En 2007, avec l’artiste muraliste français JR mondialement connu, il réalisait une exposition géante et illégale de photographies des deux côtés de la barrière de séparation construite par Israël entre la Cisjordanie et l’Etat hébreu à compter de la deuxième Intifada. Des visages arabes et juifs, gens de la rue, religieux des trois monothéismes présents en terre sainte, tentaient d'égayer le mur d’une humanité disparue. Cela se voulait un message d’espoir dans une région meurtrie.
L'exposition de 2007 sur le mur de séparation israélien👇

image: capture
Marc Berrebi le dit à watson:
«Je suis un pacifiste, défenseur de tout temps d’un Etat palestinien aux côtés de l’Etat d’Israël»
Marc Berrebi
Sur son Instagram, ce Genevois d’adoption commence par dire que le cinéma Bio, réputé pour son bel aspect Art déco, est «[son] cinéma» et qu’il s’y rend «toutes les semaines». Quant au Festival international du film des cultures juives de Genève, il affirme qu’il donne lieu chaque année «à des discussions passionnantes et ouvertes».
Les explications fournies par le directeur du cinéma Bio indignent Marc Berrebi:
«Vous n’avez jamais lu que le comportement des dirigeants de la Syrie jetait un voile noir sur toutes les vertus de la culture arabe, ou que le comportement des dirigeants iraniens jetait un voile noir sur la culture perse (…)»
Marc Berrebi
Et d’ajouter:
«Vous n’avez jamais entendu dire qu’on demandait une déclaration de politique étrangère à des membres d’une communauté culturelle ou religieuse»
Marc Berrebi
«Je ne dis pas qu’il pleut quand on me crache dessus»

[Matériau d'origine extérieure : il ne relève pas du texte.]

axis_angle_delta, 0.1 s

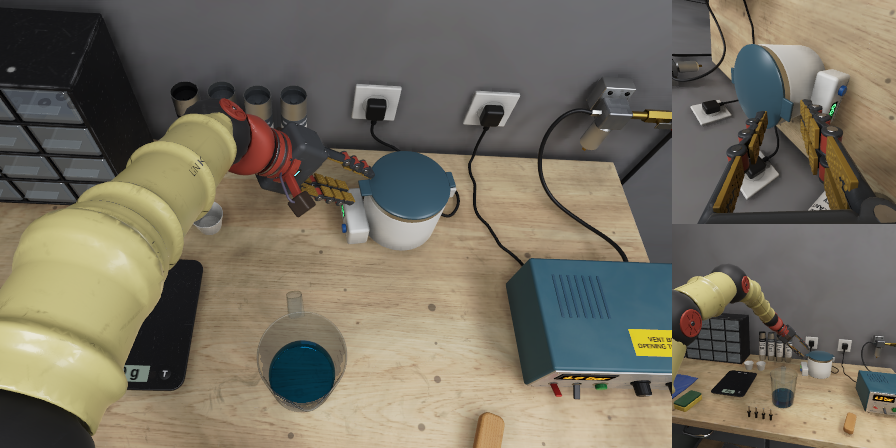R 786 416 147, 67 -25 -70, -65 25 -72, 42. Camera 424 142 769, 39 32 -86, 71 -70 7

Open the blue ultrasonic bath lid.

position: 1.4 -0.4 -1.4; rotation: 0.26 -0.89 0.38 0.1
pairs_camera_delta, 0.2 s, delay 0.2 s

Marc Berrebi termine son intervention en ces termes:
«Je ne suis pas une victime. Je ne fais pas un post pour me plaindre de l’antisémitisme. Je fais un post pour que ceux qui le cautionnent sachent qu’on les voit. Je fais un post, car je me bats contre le racisme, le sexisme et l’homophobie et que, selon le proverbe yiddish, je ne dis pas qu’il pleut quand on me crache dessus. Je fais un post, car je n’ai pas peur.»
Marc Berrebi
watson a demandé au Carougeois Nicolas Walder son avis sur les raisons données, en l’état, par le directeur du cinéma Bio pour ne pas s’associer à la prochaine édition du GIJFF. L’actuel conseiller national écologiste est le candidat unique des Verts et du Parti socialiste à l’élection complémentaire du 28 septembre au Conseil d’Etat genevois suite à la démission d’Antonio Hodgers. Connu pour ses positions propalestiniennes, il a été par le passé membre du conseil d’administration du cinéma Bio.

Nicolas Walder.image: Keystone
«Je le dis d’emblée, je combats la censure et l’autocensure. Il importe de lutter contre toute forme d’antisémitisme. Les cultures juives doivent pouvoir s’exprimer»
Nicolas Walder
Nicolas Walder nuance: «D’un autre côté, il faut prendre en compte la sensibilité des Carougeois, qui sont horrifiés par les actes de nature potentiellement génocidaire, selon la justice internationale, de l’armée israélienne à Gaza.»
«Dans cette période, ils ne comprendraient peut-être pas qu’on présente positivement la culture juive, malheureusement assimilée par beaucoup aujourd’hui à la politique de Netanyahou»
Nicolas Walder
Nicolas Walder reprend:
«Je peux donc aussi comprendre les craintes du directeur du cinéma Bio, qui a une entreprise à faire marcher. Rappelons-nous que la RTS avait suspendu la diffusion des films avec Gérard Depardieu durant les dernières fêtes de fin d’année pour ne pas heurter les téléspectateurs suite à des révélations décrivant l’acteur en prédateur sexuel.»
Nicolas Walder
Le candidat à l'élection complémentaire au Conseil d'Etat entrevoit un compromis possible:
«Pour autant, je plaide pour une solution qui permette de réunir les parties. A cette fin, il me semble qu’un débat posant la problématique israélo-palestinienne à l’occasion de ce festival serait plus que le bienvenu»
Nicolas Walder
La 15ᵉ édition du Festival international du film des cultures juives de Genève devrait se tenir en mars prochain. Quatre cinémas genevois ont accueilli l'édition 2024.